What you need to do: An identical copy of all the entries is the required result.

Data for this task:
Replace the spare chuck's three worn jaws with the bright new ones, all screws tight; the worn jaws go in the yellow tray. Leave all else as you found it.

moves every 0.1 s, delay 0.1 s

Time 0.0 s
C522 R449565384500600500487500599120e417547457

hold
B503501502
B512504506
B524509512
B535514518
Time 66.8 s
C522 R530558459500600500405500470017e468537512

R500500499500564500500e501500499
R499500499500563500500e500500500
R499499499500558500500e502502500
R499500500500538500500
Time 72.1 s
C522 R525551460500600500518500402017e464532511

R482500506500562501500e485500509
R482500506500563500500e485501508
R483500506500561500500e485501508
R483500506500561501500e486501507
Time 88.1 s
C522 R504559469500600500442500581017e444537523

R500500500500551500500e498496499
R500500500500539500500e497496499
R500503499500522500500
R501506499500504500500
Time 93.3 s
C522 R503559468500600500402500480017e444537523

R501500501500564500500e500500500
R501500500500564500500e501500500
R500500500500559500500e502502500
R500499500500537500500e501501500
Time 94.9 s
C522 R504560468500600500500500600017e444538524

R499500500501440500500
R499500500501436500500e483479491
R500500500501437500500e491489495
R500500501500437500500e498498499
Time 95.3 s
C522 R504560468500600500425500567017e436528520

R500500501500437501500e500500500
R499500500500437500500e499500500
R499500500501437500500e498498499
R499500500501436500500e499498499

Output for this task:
Replace the spare chuck's three worn jaws with the bright new ones, all screws tight; the worn jaws go in the yellow tray. Leave all else as you found it.

moves every 0.1 s, delay 0.1 s

Time 0.0 s
C522 R449565384500600500487500599120e417547457

hold
B503501502
B512504506
B524509512
B535514518
Time 66.8 s
C522 R530558459500600500405500470017e468537512

R500500499500564500500e501500499
R499500499500563500500e500500500
R499499499500558500500e502502500
R499500500500538500500
Time 72.1 s
C522 R525551460500600500518500402017e464532511

R482500506500562501500e485500509
R482500506500563500500e485501508
R483500506500561500500e485501508
R483500506500561501500e486501507
Time 88.1 s
C522 R504559469500600500442500581017e444537523

R500500500500551500500e498496499
R500500500500539500500e497496499
R500503499500522500500
R501506499500504500500
Time 93.3 s
C522 R503559468500600500402500480017e444537523

R501500501500564500500e500500500
R501500500500564500500e501500500
R500500500500559500500e502502500
R500499500500537500500e501501500
Time 94.9 s
C522 R504560468500600500500500600017e444538524

R499500500501440500500
R499500500501436500500e483479491
R500500500501437500500e491489495
R500500501500437500500e498498499
Time 95.3 s
C522 R504560468500600500425500567017e436528520

R500500501500437501500e500500500
R499500500500437500500e499500500
R499500500501437500500e498498499
R499500500501436500500e499498499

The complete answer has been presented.